Aim: To investigate the relationships between AL and these markers and developed a predictive model for AL.
Methods: A retrospective cohort study analyzed the outcomes of 434 patients who had undergone surgery for rectal cancer at a tertiary cancer center from 2016 to 2023. The patients were divided into two groups on the basis of the occurrence of AL: One group consisted of patients who experienced AL (n = 49), and the other group did not (n = 385). The investigation applied logistic regression to develop a risk prediction model utilizing clinical, pathological, and laboratory data. The efficacy of this model was then evaluated through receiver operating characteristic curve analysis.

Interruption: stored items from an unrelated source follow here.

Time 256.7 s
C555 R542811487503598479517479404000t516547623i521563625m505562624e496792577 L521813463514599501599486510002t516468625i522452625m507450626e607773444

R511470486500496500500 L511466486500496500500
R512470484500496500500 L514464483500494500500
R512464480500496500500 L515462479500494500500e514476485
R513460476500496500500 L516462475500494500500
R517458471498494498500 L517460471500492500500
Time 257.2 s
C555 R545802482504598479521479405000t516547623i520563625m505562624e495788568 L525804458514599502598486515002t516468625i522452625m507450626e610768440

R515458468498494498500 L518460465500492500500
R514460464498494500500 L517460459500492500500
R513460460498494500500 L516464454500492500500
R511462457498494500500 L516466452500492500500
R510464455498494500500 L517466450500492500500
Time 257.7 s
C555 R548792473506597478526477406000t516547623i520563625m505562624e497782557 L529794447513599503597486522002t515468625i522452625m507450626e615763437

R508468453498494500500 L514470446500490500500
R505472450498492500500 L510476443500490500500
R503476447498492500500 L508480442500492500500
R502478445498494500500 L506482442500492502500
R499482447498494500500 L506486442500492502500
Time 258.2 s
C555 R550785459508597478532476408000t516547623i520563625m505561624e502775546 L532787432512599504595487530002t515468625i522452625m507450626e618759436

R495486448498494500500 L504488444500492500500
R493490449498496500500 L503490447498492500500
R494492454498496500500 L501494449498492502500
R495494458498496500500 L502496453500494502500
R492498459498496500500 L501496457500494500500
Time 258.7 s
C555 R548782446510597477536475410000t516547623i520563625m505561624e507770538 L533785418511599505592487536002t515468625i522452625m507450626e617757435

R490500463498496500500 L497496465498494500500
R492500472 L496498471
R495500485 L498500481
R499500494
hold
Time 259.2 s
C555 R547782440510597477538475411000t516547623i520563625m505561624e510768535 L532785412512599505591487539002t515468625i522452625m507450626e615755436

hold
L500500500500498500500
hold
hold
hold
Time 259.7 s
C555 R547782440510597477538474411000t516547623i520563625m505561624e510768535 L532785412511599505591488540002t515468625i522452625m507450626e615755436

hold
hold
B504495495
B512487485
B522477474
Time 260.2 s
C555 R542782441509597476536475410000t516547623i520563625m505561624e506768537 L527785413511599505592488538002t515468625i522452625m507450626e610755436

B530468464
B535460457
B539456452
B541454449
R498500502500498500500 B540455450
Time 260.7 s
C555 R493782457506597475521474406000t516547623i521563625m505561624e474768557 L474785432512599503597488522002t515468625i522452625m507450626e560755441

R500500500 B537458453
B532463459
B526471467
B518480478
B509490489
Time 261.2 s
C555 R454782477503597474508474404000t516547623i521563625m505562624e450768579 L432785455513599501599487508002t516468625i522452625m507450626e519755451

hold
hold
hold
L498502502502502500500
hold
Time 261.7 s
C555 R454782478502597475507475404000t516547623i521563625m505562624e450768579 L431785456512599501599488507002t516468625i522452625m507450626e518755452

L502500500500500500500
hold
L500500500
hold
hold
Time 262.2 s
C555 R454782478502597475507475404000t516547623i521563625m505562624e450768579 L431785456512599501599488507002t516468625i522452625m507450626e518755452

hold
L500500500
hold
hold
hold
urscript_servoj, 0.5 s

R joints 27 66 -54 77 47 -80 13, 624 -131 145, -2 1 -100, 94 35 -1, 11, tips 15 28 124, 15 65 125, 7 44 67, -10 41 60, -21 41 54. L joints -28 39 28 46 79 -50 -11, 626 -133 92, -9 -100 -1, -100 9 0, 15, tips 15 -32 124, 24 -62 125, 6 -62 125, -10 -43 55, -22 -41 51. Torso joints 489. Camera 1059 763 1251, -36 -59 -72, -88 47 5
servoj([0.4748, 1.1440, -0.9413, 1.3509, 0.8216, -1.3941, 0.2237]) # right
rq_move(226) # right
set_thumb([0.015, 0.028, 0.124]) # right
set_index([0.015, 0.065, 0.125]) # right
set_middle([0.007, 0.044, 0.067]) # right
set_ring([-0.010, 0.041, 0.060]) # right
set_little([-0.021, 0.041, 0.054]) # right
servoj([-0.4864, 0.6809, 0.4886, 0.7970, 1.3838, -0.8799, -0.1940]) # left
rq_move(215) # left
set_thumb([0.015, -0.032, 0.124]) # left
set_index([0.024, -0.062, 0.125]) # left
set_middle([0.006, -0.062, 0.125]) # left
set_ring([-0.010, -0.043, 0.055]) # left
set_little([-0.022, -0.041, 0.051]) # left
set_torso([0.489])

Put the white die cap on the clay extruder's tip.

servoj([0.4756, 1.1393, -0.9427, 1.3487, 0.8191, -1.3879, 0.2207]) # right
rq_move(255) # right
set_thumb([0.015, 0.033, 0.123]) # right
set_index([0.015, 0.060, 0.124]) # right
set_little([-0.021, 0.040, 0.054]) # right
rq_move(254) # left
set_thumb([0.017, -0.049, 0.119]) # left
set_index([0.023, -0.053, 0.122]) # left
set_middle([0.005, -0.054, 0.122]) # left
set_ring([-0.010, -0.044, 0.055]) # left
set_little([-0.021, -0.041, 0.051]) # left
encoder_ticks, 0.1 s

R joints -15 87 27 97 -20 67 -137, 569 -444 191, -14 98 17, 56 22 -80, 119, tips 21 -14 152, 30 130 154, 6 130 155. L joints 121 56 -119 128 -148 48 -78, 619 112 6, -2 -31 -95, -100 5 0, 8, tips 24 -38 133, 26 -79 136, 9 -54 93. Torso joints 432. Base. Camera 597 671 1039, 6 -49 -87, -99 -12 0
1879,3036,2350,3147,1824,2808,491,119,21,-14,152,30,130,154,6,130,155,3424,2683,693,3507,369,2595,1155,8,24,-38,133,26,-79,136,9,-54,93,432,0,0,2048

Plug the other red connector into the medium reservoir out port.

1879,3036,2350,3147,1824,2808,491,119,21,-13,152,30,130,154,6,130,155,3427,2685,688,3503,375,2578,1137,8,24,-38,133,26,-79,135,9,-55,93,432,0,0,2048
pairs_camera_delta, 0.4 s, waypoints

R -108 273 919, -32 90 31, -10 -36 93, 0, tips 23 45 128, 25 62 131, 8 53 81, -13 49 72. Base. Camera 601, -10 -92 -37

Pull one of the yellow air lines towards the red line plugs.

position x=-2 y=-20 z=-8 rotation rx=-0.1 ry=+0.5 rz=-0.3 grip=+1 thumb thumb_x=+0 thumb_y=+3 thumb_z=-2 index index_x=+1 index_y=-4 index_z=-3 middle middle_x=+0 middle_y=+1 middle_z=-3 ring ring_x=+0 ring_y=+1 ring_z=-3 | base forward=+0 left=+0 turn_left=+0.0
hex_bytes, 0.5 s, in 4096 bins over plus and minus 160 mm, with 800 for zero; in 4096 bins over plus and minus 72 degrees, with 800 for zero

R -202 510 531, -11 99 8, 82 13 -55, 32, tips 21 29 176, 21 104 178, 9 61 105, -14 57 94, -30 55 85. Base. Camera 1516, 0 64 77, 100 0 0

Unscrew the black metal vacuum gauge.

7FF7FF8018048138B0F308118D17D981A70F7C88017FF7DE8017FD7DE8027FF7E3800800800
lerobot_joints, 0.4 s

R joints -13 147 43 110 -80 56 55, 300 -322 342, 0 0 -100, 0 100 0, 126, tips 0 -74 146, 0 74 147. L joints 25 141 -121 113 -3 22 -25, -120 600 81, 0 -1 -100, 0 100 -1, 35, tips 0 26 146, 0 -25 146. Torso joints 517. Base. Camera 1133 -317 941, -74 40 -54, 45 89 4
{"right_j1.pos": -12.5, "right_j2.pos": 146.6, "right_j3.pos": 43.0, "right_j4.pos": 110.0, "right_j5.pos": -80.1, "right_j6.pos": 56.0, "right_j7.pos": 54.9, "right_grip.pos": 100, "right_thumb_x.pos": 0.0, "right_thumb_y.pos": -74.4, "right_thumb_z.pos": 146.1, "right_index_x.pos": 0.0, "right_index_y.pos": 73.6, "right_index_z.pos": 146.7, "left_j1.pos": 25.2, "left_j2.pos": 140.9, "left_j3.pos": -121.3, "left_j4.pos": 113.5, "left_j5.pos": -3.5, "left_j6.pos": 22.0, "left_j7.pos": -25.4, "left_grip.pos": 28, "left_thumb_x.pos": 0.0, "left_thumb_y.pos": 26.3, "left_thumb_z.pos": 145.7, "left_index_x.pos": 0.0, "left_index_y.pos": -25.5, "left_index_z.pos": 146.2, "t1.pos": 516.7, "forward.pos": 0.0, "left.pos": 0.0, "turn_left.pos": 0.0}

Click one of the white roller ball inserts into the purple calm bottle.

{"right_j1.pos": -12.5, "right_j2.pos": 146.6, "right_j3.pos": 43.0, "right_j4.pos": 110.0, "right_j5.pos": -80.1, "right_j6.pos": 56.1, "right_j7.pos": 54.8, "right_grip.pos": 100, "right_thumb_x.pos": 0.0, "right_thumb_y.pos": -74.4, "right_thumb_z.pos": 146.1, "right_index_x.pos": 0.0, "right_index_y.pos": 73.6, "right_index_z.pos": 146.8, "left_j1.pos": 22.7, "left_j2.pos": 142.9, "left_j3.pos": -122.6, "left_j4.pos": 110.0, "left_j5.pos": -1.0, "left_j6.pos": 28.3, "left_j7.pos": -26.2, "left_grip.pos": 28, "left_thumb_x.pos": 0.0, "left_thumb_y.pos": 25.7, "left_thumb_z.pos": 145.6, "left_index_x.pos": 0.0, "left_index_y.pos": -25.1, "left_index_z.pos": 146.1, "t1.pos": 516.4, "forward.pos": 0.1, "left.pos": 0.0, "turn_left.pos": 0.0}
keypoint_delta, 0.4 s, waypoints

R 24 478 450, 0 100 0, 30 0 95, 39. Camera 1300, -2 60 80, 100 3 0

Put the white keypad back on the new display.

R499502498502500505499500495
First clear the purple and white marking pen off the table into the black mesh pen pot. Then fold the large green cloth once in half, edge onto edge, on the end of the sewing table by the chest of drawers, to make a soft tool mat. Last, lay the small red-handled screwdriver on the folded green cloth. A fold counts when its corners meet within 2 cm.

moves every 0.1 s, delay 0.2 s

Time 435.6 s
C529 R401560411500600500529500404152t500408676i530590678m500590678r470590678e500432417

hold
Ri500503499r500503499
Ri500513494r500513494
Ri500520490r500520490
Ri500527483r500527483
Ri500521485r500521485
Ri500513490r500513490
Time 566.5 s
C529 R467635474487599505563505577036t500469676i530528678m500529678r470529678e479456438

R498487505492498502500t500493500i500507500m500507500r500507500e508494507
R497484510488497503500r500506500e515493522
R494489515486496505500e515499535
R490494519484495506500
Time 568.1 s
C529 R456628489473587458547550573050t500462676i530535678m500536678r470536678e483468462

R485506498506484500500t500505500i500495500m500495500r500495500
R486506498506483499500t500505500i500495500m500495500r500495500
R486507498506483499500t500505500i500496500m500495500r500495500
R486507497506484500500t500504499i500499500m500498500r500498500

Results: In the present study, 11.28% of the participants (49 out of 434 participants) suffered from AL. Multivariate analysis revealed that preoperative levels of the OPNI, NLR, and PLR emerged as independent risk factors for AL, with odds ratios of 0.705 (95%CI: 0.641-0.775, P = 0.012), 1.628 (95%CI: 1.221-2.172, P = 0.024), and 0.994 (95%CI: 0.989-0.999, P = 0.031), respectively. These findings suggest that these biomarkers could effectively predict AL risk. Furthermore, the proposed predictive model has superior discriminative ability, as demonstrated by an area under the curve of 0.910, a sensitivity of 0.898, and a specificity of 0.826, reflecting its high level of accuracy.
Conclusion: The risk of AL in rectal cancer surgery patients can be effectively predicted by assessing the preoperative levels of serum nutritional biomarkers and inflammatory indicators, emphasizing their importance in the preoperative evaluation process.